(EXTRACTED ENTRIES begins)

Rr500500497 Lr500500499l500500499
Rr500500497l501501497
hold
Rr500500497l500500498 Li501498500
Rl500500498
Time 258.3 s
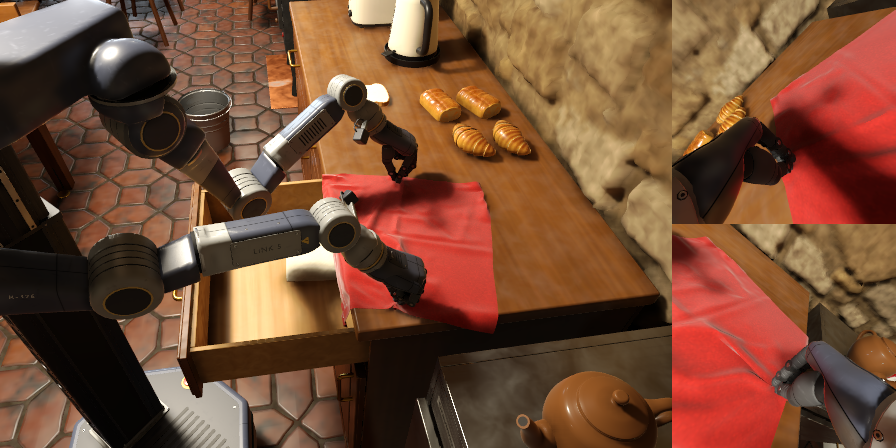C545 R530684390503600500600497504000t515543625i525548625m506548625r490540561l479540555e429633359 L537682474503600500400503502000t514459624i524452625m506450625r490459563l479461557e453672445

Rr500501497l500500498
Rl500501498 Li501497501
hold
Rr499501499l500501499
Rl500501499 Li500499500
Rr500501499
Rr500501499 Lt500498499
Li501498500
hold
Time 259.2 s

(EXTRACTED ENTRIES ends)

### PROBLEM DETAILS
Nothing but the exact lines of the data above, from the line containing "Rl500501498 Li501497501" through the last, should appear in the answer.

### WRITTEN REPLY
Rl500501498 Li501497501
hold
Rr499501499l500501499
Rl500501499 Li500499500
Rr500501499
Rr500501499 Lt500498499
Li501498500
hold
Time 259.2 s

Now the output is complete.